Страница 49 из 91
Они уходили, а я не перил, я ждал, что они вернутся. Как я хотел, чтобы они вернулись! Мне казалось, что на свете не может быть ничего ужаснее того, что со мной случилось. Все вверенные мне люди убиты, а я, виноватый, — жив, цел! Я стоял среди мертвых, смотрел вверх и ждал избавления. Но высокое яркое небо было пусто, и снега горели на солнце, и застывший озерный простор после грохота моторов казался до странности тихим, и никакая опасность мне больше не грозила.

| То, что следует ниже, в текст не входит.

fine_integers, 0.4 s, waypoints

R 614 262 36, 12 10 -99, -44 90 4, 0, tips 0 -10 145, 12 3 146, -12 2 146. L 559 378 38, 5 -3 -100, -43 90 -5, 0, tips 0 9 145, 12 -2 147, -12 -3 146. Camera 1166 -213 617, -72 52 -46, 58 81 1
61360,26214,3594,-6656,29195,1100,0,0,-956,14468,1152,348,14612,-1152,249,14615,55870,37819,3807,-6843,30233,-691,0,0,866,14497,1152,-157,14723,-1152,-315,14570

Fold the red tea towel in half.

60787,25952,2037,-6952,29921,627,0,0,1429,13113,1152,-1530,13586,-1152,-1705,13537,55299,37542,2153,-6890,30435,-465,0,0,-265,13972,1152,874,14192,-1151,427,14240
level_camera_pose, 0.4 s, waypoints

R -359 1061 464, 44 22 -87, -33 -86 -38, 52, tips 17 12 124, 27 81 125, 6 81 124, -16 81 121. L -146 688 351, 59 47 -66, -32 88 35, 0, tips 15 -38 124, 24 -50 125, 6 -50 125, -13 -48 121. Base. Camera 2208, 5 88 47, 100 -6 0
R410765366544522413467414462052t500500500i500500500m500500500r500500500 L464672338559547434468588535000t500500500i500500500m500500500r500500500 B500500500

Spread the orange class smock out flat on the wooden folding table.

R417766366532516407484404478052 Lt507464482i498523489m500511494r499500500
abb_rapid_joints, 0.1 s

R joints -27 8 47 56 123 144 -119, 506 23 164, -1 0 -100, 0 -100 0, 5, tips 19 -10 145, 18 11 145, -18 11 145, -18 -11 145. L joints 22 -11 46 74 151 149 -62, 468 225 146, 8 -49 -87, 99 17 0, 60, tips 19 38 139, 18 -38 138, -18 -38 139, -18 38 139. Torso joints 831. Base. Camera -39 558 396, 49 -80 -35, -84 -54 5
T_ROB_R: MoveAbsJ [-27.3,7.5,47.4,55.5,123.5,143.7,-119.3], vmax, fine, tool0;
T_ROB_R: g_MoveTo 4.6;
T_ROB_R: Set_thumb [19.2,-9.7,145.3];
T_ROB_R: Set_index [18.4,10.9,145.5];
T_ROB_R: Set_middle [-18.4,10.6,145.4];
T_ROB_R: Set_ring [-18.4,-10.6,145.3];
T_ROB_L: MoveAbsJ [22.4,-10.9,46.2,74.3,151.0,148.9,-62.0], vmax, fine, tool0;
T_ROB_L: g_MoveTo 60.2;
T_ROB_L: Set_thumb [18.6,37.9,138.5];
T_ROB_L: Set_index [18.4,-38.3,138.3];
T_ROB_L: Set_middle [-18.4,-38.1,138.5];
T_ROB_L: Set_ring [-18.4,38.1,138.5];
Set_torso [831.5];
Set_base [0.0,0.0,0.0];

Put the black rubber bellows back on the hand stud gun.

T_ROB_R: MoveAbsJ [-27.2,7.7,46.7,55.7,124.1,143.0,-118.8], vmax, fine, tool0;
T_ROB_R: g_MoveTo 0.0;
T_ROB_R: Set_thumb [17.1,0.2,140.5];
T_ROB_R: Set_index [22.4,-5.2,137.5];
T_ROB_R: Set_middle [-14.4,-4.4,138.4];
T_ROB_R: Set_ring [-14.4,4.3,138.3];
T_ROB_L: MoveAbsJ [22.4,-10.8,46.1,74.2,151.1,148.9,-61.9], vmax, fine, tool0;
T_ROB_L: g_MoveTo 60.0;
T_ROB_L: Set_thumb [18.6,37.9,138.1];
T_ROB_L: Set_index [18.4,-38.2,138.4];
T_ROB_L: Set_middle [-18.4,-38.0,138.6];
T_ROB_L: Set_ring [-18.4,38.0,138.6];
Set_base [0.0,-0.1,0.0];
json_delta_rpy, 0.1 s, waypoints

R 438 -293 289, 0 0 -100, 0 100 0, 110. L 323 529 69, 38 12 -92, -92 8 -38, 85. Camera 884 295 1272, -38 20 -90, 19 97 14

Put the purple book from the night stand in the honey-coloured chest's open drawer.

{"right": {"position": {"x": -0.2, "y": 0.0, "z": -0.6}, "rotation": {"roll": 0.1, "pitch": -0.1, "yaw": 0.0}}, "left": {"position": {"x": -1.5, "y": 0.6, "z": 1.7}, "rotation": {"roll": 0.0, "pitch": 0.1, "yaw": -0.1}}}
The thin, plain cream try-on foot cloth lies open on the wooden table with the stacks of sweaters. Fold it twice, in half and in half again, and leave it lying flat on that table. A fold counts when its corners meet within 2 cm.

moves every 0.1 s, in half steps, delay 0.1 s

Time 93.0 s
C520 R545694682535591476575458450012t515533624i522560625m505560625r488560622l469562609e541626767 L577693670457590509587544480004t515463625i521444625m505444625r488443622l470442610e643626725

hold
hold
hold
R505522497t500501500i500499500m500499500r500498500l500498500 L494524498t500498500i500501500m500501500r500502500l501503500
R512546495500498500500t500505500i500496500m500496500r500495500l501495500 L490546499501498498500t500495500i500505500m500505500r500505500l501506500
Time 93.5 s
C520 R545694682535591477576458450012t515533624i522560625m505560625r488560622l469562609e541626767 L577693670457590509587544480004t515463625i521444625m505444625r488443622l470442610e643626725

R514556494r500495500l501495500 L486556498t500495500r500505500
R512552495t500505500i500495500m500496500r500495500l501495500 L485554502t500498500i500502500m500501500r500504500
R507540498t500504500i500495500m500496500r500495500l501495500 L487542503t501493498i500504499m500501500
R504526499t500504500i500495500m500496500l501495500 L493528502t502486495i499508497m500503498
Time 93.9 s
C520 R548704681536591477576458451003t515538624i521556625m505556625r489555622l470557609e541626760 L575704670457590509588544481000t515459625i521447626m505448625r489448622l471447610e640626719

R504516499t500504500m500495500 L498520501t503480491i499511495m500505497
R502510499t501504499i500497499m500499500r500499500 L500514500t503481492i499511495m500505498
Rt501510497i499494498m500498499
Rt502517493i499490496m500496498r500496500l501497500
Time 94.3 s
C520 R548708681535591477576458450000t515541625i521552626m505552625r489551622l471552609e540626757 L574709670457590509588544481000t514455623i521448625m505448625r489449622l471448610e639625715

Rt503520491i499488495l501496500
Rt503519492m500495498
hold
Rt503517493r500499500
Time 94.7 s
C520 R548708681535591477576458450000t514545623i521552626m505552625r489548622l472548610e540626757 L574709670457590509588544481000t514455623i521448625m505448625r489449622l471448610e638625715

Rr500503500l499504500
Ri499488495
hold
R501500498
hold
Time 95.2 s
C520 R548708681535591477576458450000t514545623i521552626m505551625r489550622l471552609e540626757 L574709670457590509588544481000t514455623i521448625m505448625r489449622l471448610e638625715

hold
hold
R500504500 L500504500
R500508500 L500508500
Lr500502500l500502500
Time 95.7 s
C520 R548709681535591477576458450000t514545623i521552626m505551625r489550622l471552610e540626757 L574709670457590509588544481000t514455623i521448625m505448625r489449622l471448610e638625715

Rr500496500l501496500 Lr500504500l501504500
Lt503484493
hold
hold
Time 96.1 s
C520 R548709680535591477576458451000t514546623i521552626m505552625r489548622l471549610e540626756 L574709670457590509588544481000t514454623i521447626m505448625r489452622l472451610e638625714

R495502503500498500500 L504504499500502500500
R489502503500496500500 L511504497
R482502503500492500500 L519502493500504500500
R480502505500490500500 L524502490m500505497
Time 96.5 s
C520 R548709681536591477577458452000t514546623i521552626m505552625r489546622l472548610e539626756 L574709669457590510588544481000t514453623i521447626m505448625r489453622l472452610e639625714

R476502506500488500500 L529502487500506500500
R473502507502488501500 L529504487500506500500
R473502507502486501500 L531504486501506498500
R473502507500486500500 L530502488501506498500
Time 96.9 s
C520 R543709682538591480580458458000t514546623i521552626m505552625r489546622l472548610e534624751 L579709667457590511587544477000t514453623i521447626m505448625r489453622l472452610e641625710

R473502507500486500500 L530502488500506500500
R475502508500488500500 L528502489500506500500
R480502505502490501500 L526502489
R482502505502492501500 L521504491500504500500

Через десять минут меня подобрала машина, шедшая из Ленинграда в Кобону. Помню, я все говорил, все старался объяснить — и в машине, и в Кобоне, где меня поили горячим чаем, и потом у нас на аэродроме. Я без конца всем все объяснял и страдал оттого, что меня не понимают, ни в чем меня не винят.
А меня никто ни в чем не винил. Напротив, меня успокаивали, утешали. Подумаешь, поехал через озеро днем, так ведь тысячи машин днем ездят, а что опасно, так иначе нельзя, война. Ночью, может, еще опаснее — трещины во льду, разводья, каждую ночь по нескольку машин уходят на дно. Я уцелел один — так ведь это же случайность, какая тут вина! Меня жалели, говорили, что я пережил нервное потрясение. Думали, что я боюсь наказания или упреков, и объясняли, что неприятностей мне опасаться нечего.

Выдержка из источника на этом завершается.